Con “Kiribati- ni un paso atrás“ queremos hacerle frente a los que niegan un cambio climático y demostrar que es urgente repensar esa posición y ponerse en acción.

Partiendo de esas convicciones es para nosotros particularmente importante no venir a Kiribati como cineastas del primer mundo y hacer una película sobre los afectados. Perseguimos un concepto participativo. Queremos vincularnos con la gente del lugar y en conjunto desarrollar el proyecto del documental. Para lo cual llevaremos adelante talleres en los que compartiremos nuestros conocimientos en las áreas de realización de entrevistas, filmación, edición de imagen y sonido y en el encontrar una dramaturgia en el material recolectado. Ponemos a disposición nuestro conocimiento y capacitaremos si es necesario a las personas para que ellas mismas puedan contar sus propias historias. En ese empoderamiento radica nuestro acompañamiento del proceso y en el mutuo apoyo en expresar ideas e intereses.

Esta modalidad de realizar la tarea, además de lo que venimos de mencionar, se sustenta en la convicción de que l@s protagonistas se dirigen a la cámara de una forma muy diferente si son filmad@s y/o entrevistad@s por una amig@. Y esa relación de cercanía e identificación se trasmite a la pantalla gigante y al público en general.

Como nuestro trabajo se basa en una forma exploratoria, no tenemos una narrativa escrita, sobre cómo será el documental.

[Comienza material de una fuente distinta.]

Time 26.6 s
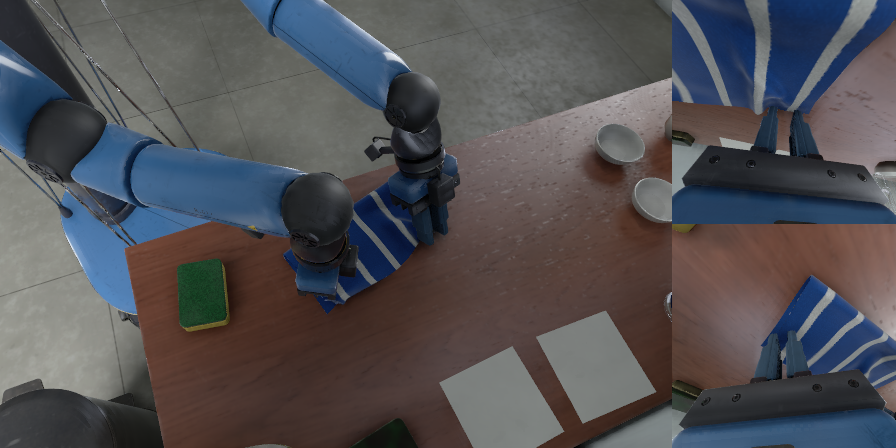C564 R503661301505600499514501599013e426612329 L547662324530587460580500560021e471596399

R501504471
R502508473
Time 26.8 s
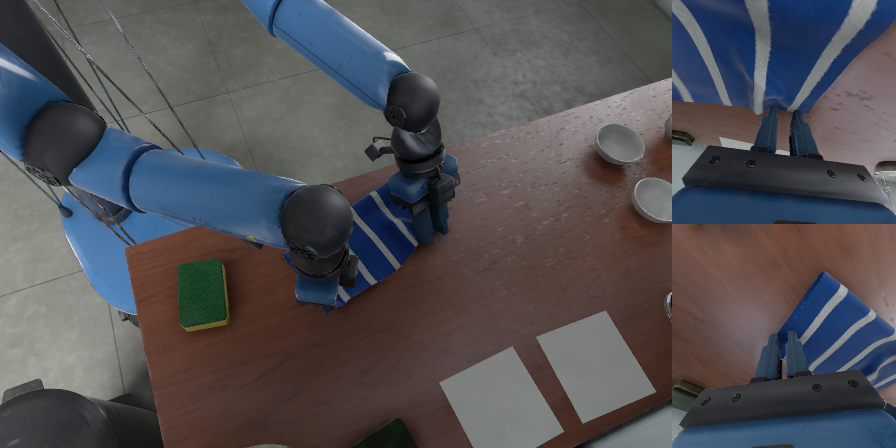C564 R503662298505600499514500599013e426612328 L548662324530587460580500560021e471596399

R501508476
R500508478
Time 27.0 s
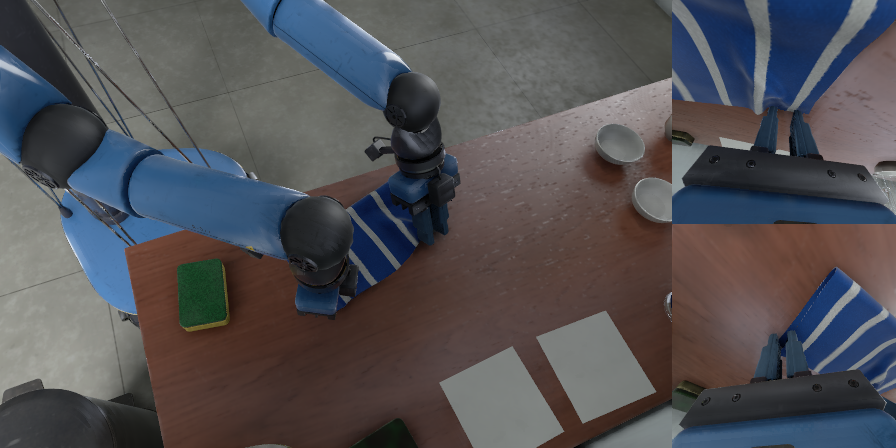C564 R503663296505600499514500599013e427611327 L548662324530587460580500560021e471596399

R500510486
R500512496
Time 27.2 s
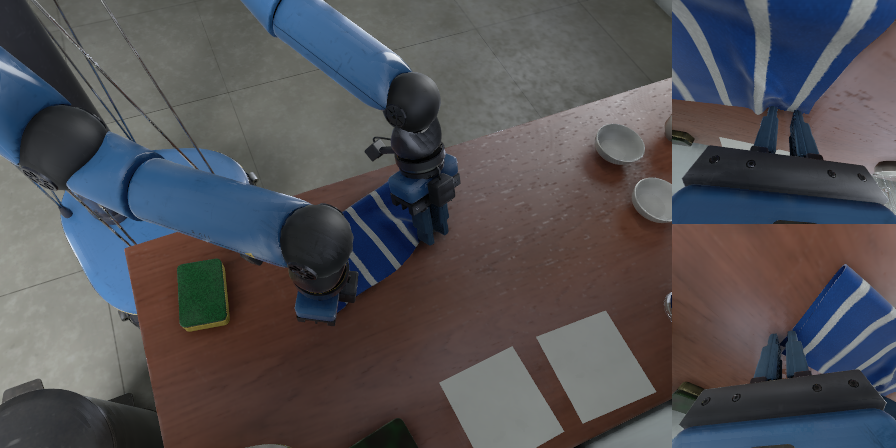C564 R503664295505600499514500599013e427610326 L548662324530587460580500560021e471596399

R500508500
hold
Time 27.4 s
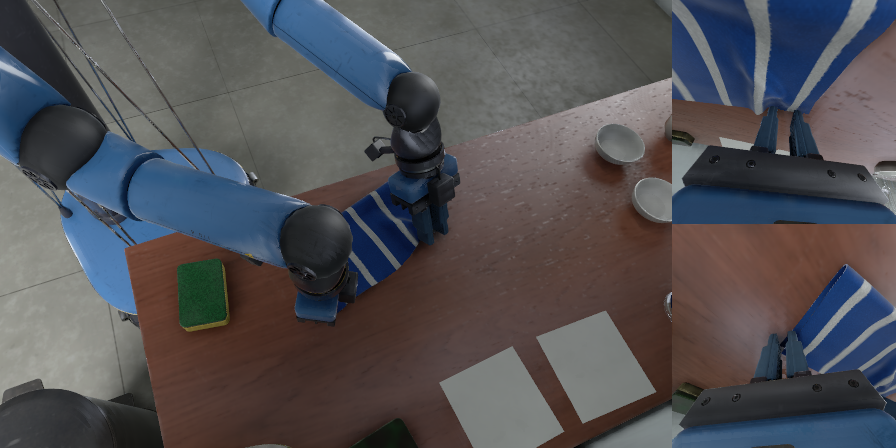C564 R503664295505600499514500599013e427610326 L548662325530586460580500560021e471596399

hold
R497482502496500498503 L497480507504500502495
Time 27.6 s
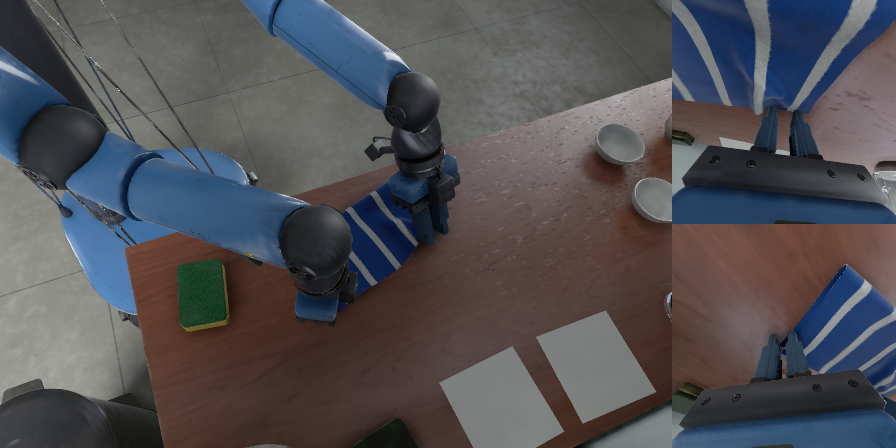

Claro que tenemos preguntas que nos brindan un marco, el cual se amplía o descarta a medida que vamos explorando el campo y realizando los talleres. Una de esas ideas que viaja con nosotros es la de visitar junto con una „delegación“ de Kiribati la isla Vanua Levo de unos 20 Kilómetros cuadrados de Fiji. El gobierno anterior al actual de Anote Tongo compró a Fiji en el año 2014 la isla para ir preparando una evacuación de la población. Una situación sumamente interesante si consideramos que Fiji es hasta el momento el único Estado que reconoce el cambio climático como razón de emigración y que se comprometió públicamente en recibir un contingente fijo de personas de Kiribati.

Pero nuestra investigación también reveló que no todas las personas que residen en Kiribati están dispuestas a aceptar la desaparición de su tierra. Hay ideas y técnicas no convencionales y exigentes que podrían salvar la isla, por lo menos en parte. Y también sobre esos sueños, sean reales o no, queremos profundizar más.

Nuestro enfoque, único en la exploración y desarrollo mutuo, dará como resultado un documental convincente, enfático y altamente actual que aborda uno de los temas más importantes de nuestro tiempo.